В ее сторону - в постельную сторону: "Не разбудил ли?"
И потом смеюсь, знаешь, я ведь всегда, из рода в род,
Очень быстро,
И из века в век создавал
Привычки,
Примеры,
Обряды,
Обличия,
Проклятия,
Заклинания -
Но это, в общем, не так уж и много, и кто бы смог, кем он будет, сказать заранее?!
Буковки не оброня: "Я это. Я. Это сделал я... А еще я"...
И снова увижу окно. И тебя - незряче, искоса, честно любуясь небом над Океаном
Понимаю, ура, нет не разбудили.
Знаешь,
Это странная шутка - жить, когда ты еще умеешь ее
За-
По-
Ми-
Нать
Прежние жизни... "Ад или рай!"
Намедни визжал под окном папский нунций в зеленом -
Сжигали троих или четверых
Молодых,
Ладных собою
Блядёшек.
Те, кто пасет это сисястое стадо, делится с профосом, делится с инквизицией, делится с альгуасилами, которых сроду не бывает нигде, где творится что-то вроде убийства или обычного
Грабежа.
А тех трех - чтобы никто не ушел обиженным -
Ни толпа зевак,
Ни солдаты,
Ни те дурехи, что пеплом и горящим жиром их тел
Ушли в небеса.
Ты зря распинался, нунций. Никому не поверить в одну лишь, тебе отведенную жизнь.
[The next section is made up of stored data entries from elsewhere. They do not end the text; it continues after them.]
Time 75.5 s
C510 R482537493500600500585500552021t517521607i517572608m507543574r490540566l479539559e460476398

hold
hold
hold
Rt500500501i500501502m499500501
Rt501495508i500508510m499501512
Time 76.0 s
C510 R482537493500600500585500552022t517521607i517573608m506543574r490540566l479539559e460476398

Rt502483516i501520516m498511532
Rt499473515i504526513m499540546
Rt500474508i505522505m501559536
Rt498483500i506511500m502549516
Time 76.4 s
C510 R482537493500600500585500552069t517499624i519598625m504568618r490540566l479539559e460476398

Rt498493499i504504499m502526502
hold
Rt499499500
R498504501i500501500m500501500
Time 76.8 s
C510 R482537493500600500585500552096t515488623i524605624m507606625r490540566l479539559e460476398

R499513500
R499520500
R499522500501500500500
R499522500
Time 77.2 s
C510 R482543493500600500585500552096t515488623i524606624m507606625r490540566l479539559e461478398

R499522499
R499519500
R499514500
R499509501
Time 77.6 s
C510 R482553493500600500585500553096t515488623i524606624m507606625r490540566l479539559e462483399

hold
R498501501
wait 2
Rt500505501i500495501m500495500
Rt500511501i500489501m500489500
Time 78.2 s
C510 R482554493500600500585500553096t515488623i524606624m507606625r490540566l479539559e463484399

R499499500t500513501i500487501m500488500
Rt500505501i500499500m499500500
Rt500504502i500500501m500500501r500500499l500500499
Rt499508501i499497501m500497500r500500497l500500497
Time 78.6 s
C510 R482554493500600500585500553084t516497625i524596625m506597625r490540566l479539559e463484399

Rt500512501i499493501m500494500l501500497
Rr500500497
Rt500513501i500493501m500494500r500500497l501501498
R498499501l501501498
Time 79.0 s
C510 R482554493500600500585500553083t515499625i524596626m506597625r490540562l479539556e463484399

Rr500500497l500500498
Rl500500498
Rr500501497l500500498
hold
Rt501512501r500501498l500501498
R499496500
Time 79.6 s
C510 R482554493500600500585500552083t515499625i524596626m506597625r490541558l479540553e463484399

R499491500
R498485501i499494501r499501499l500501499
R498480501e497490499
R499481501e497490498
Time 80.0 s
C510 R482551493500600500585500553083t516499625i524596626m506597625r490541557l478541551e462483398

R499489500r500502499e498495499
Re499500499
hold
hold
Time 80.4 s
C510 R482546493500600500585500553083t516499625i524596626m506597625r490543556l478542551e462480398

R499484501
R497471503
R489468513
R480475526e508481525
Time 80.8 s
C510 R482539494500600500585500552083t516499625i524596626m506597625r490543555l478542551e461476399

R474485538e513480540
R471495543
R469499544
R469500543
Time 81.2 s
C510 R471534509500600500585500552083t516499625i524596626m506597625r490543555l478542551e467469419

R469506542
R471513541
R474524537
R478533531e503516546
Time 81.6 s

Одному тебя? А жирно не будет.
Или всем по одной - не маловато-ли?
То-то, горластый падре в своем жутком зеленом доспехе.
Что-то мне кажется, Сан-Лукар стал для меня горяч, пора к галеонам, что движутся в Новый Свет, как будто им недостаточно
Загадить хотя бы этот.
И снова, снова, снова я смотрю на свою постель.
А там никого, кроме тебя, не было и вряд ли будет.
Знаешь, я должен высказать это бумаге, хотя бы бумаге -
Хотя бы...
Я помню десятки миров, их богов, понятия серого цвета, оттенок красного и голубого,
А я... А что - я?
Я просто солдат, но испанской пехоты, которому должен, жуткий, прямолинейный, говорю, однажды, когда-то настать, под обязательно веерно-красного и золотого, почти что белого цвета небом, придти героический, но конец. Пуская же я буду там в этот миг - ты знаешь, не просыпаясь , знаешь,
Что я не лгу и буду там непременно.
И помню тебя - в своей пустой, не измятой нами постели.
Пустая постель никогда не врет. В этом и есть ее, несомненно, огромный плюс.
Я - ложусь. И думаю о тебе. Радом с тобою лежа.
Верст так всего на нескольких тысяч порознь.
Но нет и не было более тесного ложа.
Глупо мечтать обо всем, и я, отпустив тебя из своей памяти,
Думаю, может, чудо еще возможно и какой-нибудь пьяный от смерти рубака, или зеленый юнец ударит мне в спину - как всегда только в спину...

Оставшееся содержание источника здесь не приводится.